O Racionalismo Aplicado – Gaston Bachelard
O RACIONALISMO APLICADO, Le rationalisme appliqué, 1949.
GASTON BACHELARD, 1884-1962.
Na expressão “racionalismo aplicado”, aplicado designa a estrutura dialogada da razão nas ciências, o caráter de duplicidade psicológico-transcendental apresentado por todo conhecimento científico. Este se desdobra necessariamente num pensamento assertórico e num pensamento apodítico. Esse pensamento dual dá ensejo a uma ontologia distribuída em vários níveis de ser: o racionalismo geral, que obedece ao princípio de identidade, “estilhaça-se” em racionalismos regionais; as relações prevalecem sobre as individualidades. É só assim que o racionalismo é encetado, continuado. As regiões do saber científico não são determinadas pelas da experiência comum, mas por um trabalho do pensamento que multiplica, diferencia e refina estruturas; esse trabalho expressa-se como uma determinação da possibilidade de múltiplas axiomáticas para fazer frente à multiplicação das experiências. Uma das novidades da epistemologia contemporânea reside no fato de que “as diferentes abordagens experimentais da realidade mostram-se unidas a uma modificação axiomática das organizações teóricas”. Essa união entre numenal e fenomênico alicerça outra união: a dos trabalhadores da demonstração, que constituem uma grande cidade científica, e que do racionalismo fazem um co-racionalismo.

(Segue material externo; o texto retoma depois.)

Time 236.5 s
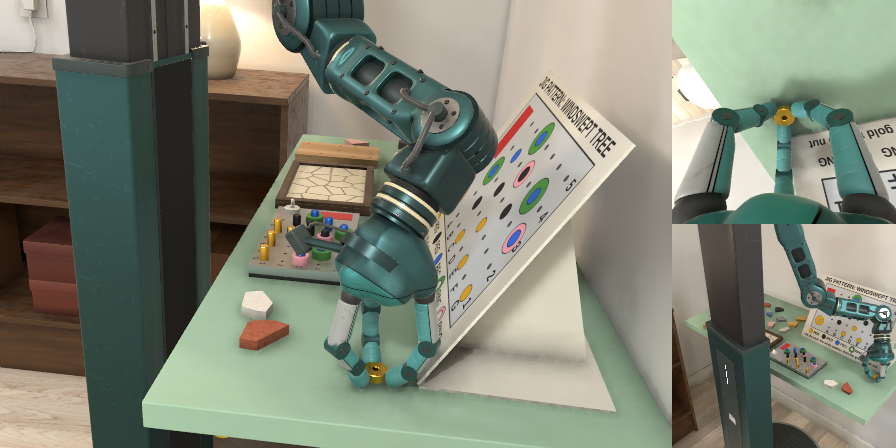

Regionalizar o espírito não é restringi-lo: é restituir-lhe seu ar de transcendência.
Bachelard apresenta nesse livro dois exemplos de racionalismos regionais: um diz respeito à ciência da eletricidade, o outro, à mecânica clássica, que só pode ser compreendida a partir de um ponto de vista externo ao mecanicismo. Por conseguinte, a filosofia que se depreende dessas análises é uma filosofia funcional, ou seja, de operadores; ao contrário de uma filosofia existencial, ela só começa a existir quando estabelece relações.
Na conclusão, generalizando a partir da experiência da cultura científica, Bachelard mostra que o mundo onde vivemos não é o mundo onde pensamos; mas é preciso ressaltar que este último é o mais tranquilizador. As facilidades do primeiro perturbam; as dificuldades do segundo tranquilizam. O mundo retificado, intermediário entre o mundo estruído e o mundo construído, é também um mundo pacificado.
Estudo: P. Ginestier, Bachelard, col. “Pour connaître la pensée de”, Bordas, 1987.